When asked when AI will be reliable enough for lethal self-driving, Martel said it’s pointless to generalize. For example, Martel trusts the adaptive cruise control in his car, but not the technology that’s supposed to stop it from changing lanes. “As a person in charge, I wouldn’t deploy this in anything other than very constrained situations,” he said. “Now apply that to the military.”
Martell’s office is evaluating potential use cases for generative AI (it has even created a special task force for that purpose) and is focused on testing and evaluating AI as it’s developed.
An urgent challenge is recruiting and retaining the talent needed to test AI technologies, said Jane Pinellis, a principal AI engineer at the Johns Hopkins University Applied Physics Laboratory who previously served as chief of AI assurance in Martell’s office. The Defense Department can’t compete on salaries: Computer science PhDs with AI-related skills can earn more than the military’s top generals and admirals.

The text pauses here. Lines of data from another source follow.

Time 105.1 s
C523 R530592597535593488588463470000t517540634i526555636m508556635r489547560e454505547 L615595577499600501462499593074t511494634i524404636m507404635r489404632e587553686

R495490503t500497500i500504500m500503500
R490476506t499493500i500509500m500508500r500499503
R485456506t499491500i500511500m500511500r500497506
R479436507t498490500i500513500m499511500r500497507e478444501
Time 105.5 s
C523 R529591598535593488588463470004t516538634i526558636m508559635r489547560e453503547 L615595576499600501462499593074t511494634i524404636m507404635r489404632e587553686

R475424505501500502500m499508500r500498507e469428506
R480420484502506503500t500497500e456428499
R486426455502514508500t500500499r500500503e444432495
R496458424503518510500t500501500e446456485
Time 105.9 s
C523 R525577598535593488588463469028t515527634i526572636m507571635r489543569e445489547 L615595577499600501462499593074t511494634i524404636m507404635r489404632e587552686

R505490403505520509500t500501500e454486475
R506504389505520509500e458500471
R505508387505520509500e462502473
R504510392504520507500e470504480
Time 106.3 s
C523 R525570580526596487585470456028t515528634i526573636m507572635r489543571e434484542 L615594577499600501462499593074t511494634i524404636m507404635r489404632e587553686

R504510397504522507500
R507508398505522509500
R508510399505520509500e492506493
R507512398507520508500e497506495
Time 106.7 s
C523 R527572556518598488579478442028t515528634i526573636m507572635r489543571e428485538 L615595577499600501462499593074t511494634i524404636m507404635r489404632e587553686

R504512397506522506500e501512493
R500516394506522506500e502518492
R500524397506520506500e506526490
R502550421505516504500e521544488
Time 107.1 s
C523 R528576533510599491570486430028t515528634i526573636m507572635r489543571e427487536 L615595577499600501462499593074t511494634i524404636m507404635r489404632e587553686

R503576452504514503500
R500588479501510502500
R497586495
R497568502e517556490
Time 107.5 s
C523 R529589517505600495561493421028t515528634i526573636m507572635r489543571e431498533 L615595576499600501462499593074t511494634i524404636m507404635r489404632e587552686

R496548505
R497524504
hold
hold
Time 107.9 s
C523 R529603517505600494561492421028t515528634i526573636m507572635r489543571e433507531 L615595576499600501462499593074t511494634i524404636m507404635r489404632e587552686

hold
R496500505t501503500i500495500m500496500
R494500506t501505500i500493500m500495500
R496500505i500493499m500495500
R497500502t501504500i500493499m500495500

A recent National Academy of Sciences report on Air Force AI also noted that testing and evaluation standards are immature.
Does that mean the U.S. will be forced to deploy less-than-fully-compliant autonomous weapons in the future?
“We’re still operating under the assumption that we have time to do this as rigorously and as diligently as we can,” Pinellis said. “When the time comes for us to act and we’re not prepared, I think someone will be forced to make a decision.”